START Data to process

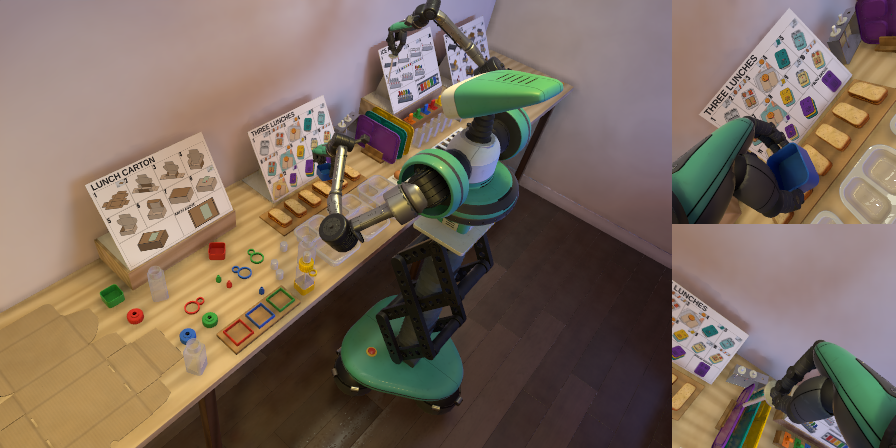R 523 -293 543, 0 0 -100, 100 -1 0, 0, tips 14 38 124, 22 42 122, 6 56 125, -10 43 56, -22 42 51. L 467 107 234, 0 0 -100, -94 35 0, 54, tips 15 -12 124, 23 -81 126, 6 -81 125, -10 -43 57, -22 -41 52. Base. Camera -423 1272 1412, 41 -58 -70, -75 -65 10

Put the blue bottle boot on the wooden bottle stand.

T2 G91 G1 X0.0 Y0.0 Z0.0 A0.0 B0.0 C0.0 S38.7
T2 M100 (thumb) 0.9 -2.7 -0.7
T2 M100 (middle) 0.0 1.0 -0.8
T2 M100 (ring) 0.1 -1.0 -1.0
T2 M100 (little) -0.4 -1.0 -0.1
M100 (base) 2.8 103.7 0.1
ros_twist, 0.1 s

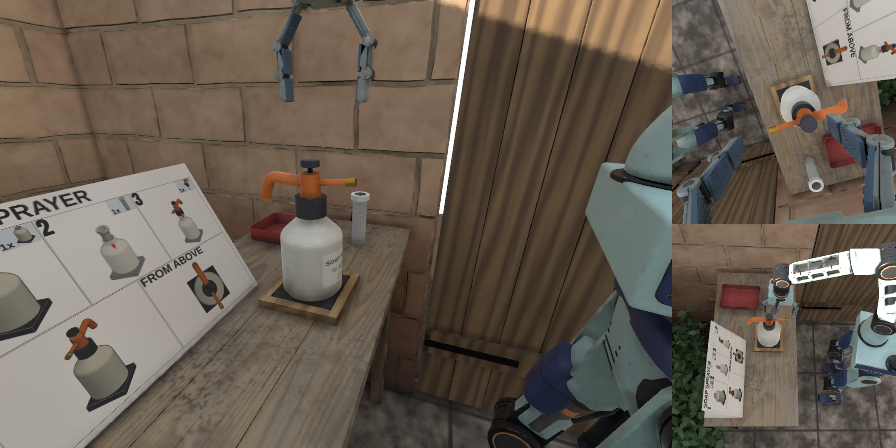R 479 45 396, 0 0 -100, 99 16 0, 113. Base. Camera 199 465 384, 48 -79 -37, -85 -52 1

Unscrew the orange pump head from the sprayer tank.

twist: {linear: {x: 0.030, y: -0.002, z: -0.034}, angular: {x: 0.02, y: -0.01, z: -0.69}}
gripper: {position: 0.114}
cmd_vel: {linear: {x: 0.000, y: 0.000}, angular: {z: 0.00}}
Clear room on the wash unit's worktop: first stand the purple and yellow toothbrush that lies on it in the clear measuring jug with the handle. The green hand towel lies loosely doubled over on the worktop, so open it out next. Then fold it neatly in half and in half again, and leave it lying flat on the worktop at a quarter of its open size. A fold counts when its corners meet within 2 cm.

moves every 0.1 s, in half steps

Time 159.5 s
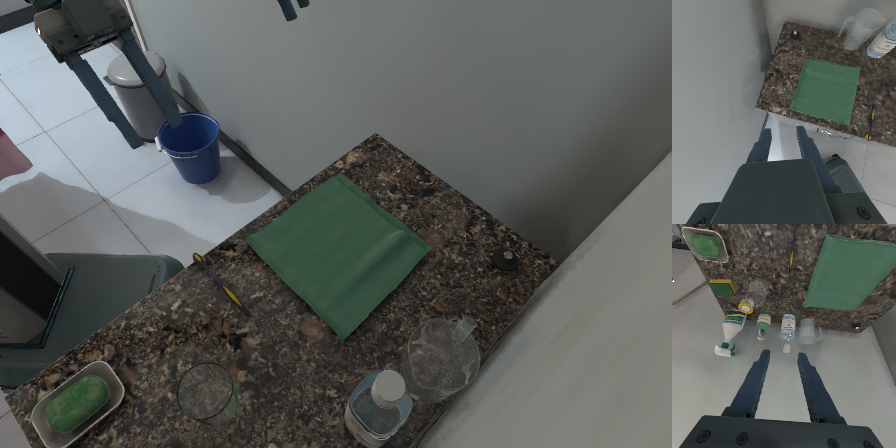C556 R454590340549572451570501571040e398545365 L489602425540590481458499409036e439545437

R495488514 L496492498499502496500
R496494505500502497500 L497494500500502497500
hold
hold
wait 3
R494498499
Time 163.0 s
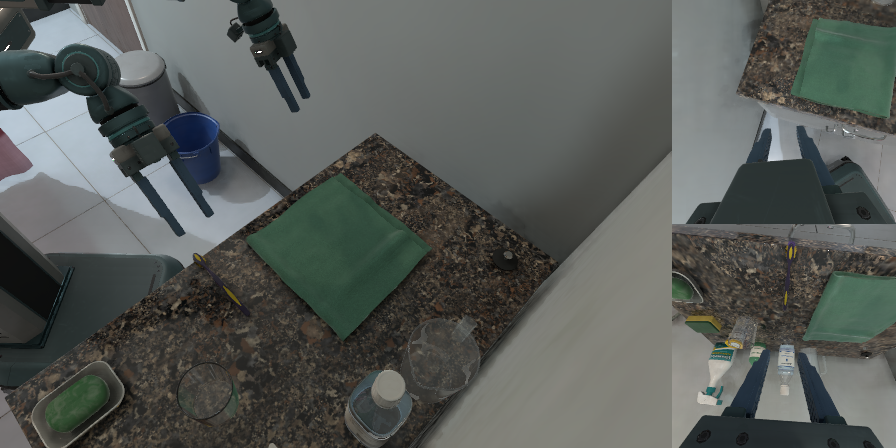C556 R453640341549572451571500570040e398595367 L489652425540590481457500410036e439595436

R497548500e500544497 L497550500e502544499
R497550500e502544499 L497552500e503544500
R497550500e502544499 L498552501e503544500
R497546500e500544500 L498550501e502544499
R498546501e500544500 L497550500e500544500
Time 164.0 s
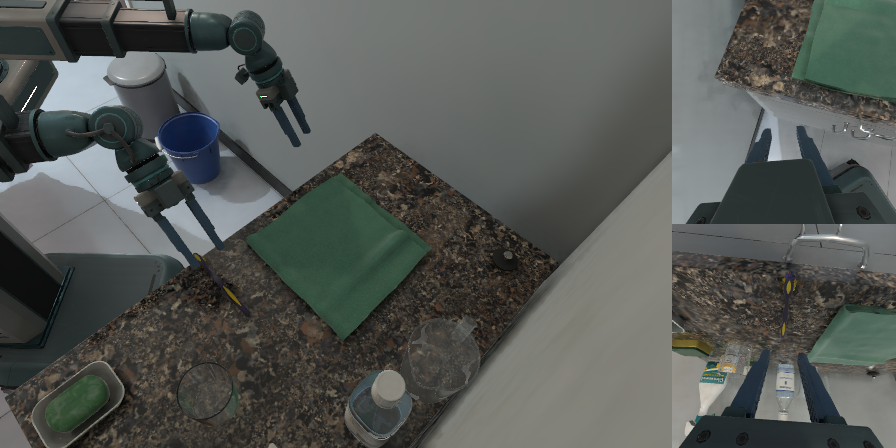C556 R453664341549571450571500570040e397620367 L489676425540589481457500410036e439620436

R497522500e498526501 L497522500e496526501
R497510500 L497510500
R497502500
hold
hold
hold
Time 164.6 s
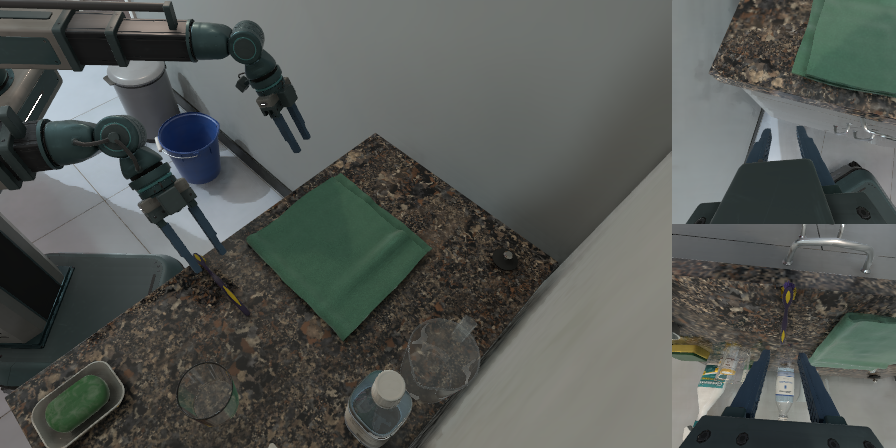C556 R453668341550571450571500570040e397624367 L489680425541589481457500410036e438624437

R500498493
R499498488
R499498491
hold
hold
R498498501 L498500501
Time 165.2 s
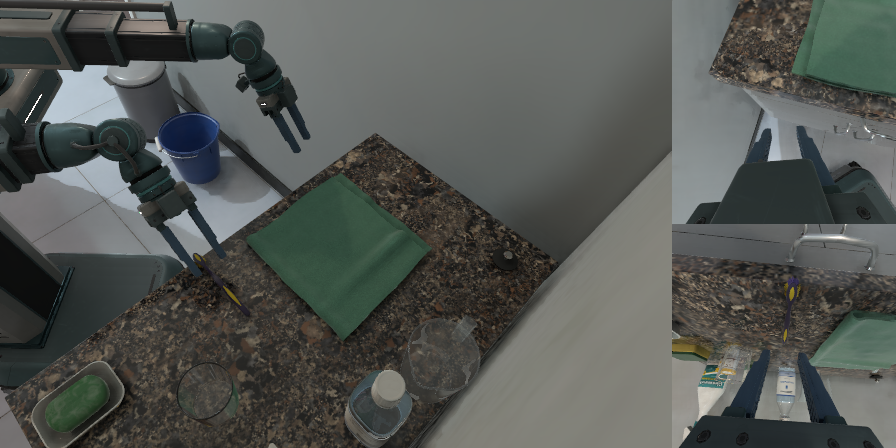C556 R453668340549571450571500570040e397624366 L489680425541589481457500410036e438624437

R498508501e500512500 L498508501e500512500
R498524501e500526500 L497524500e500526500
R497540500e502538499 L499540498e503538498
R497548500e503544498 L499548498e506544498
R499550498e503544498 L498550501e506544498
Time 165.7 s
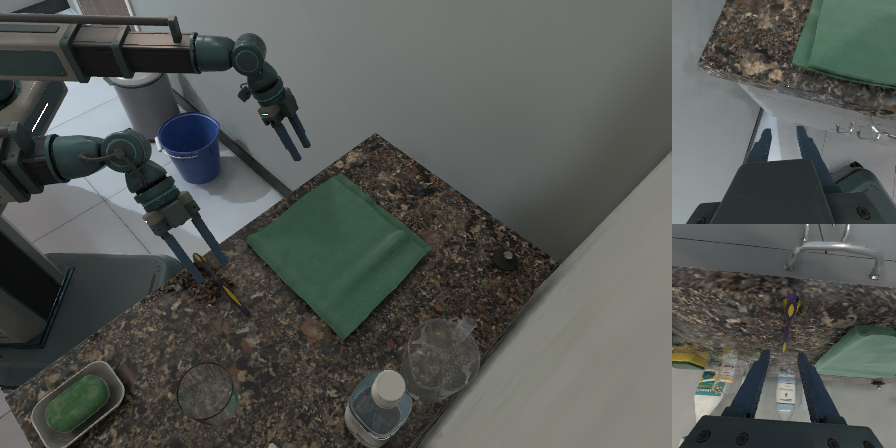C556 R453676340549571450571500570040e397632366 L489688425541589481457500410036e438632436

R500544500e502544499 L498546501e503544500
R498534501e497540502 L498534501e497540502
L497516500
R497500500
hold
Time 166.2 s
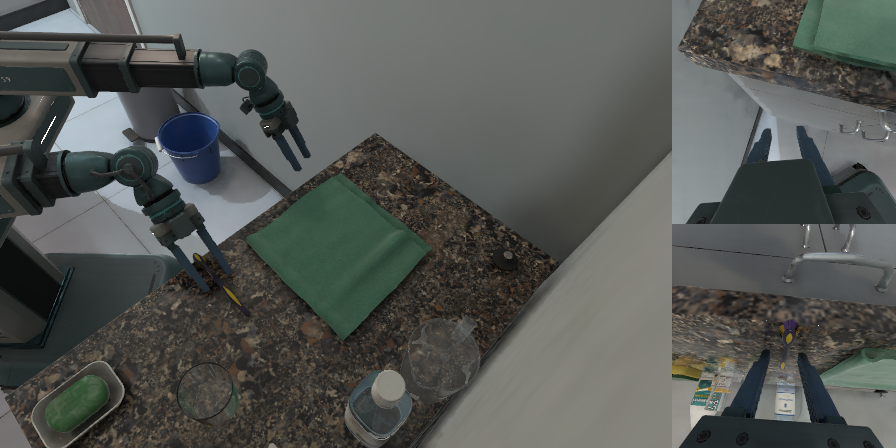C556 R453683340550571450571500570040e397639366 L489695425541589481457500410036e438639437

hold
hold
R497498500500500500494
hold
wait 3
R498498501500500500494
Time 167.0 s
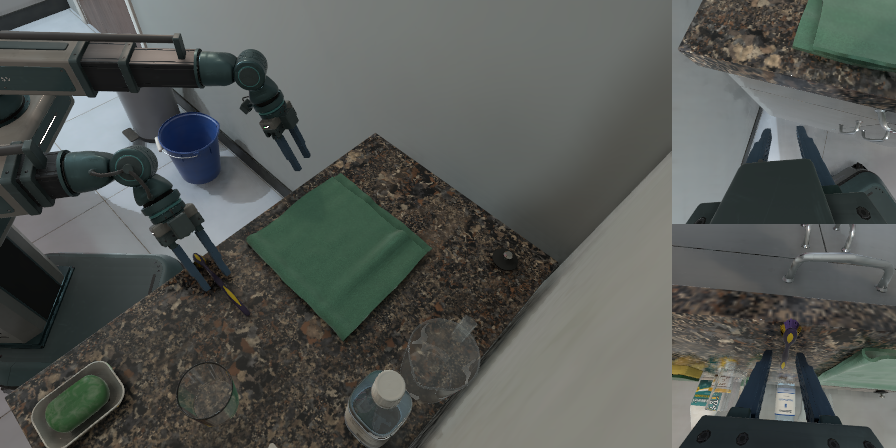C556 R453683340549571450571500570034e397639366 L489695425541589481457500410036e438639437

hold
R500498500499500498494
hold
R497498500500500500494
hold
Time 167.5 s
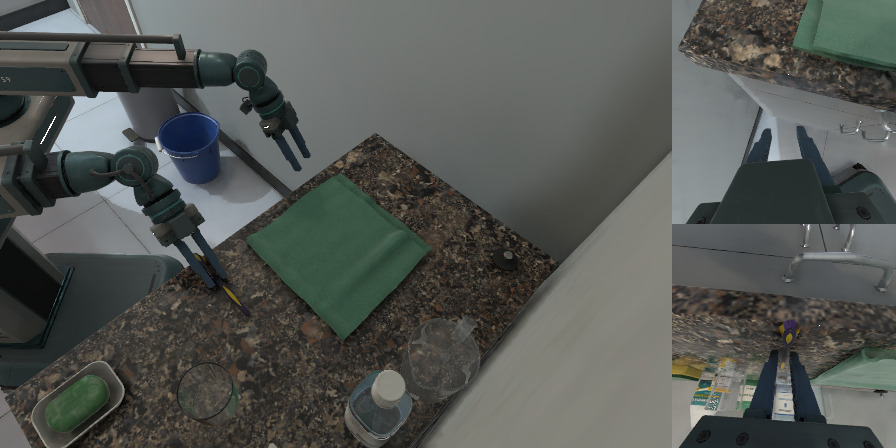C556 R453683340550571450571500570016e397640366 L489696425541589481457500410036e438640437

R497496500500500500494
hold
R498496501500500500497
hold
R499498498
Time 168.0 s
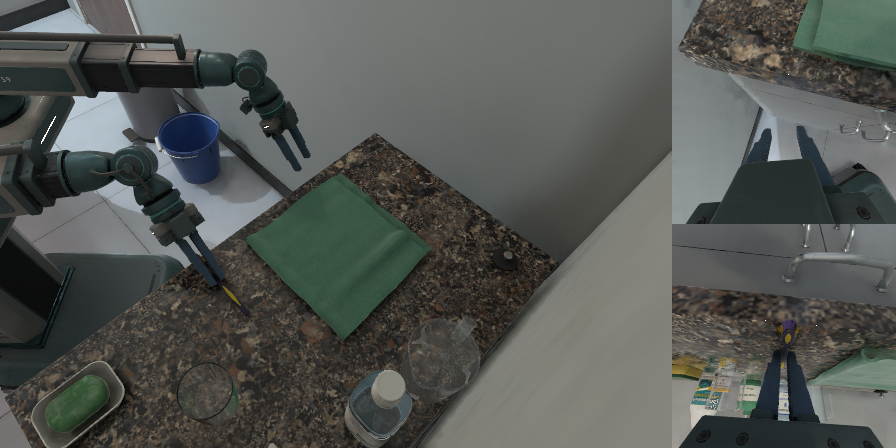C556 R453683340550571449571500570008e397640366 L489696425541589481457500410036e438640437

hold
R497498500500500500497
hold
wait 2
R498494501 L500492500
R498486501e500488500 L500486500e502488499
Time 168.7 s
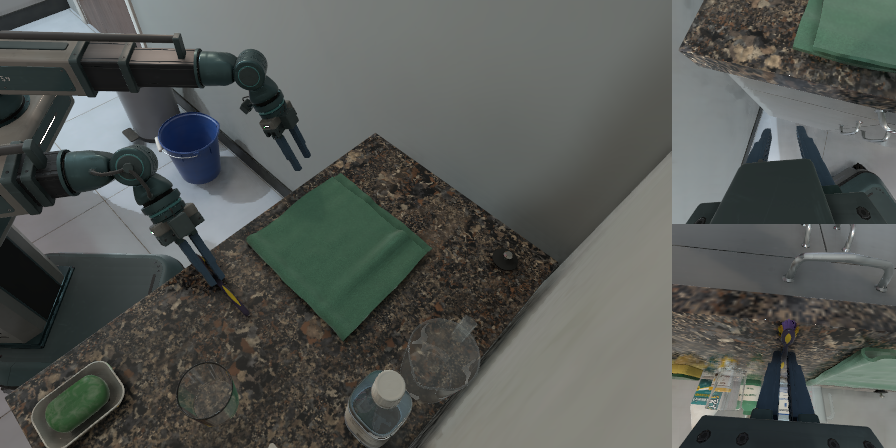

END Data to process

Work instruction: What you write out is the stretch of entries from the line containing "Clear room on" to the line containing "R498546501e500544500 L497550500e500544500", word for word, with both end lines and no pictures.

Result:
Clear room on the wash unit's worktop: first stand the purple and yellow toothbrush that lies on it in the clear measuring jug with the handle. The green hand towel lies loosely doubled over on the worktop, so open it out next. Then fold it neatly in half and in half again, and leave it lying flat on the worktop at a quarter of its open size. A fold counts when its corners meet within 2 cm.

moves every 0.1 s, in half steps

Time 159.5 s
C556 R454590340549572451570501571040e398545365 L489602425540590481458499409036e439545437

R495488514 L496492498499502496500
R496494505500502497500 L497494500500502497500
hold
hold
wait 3
R494498499
Time 163.0 s
C556 R453640341549572451571500570040e398595367 L489652425540590481457500410036e439595436

R497548500e500544497 L497550500e502544499
R497550500e502544499 L497552500e503544500
R497550500e502544499 L498552501e503544500
R497546500e500544500 L498550501e502544499
R498546501e500544500 L497550500e500544500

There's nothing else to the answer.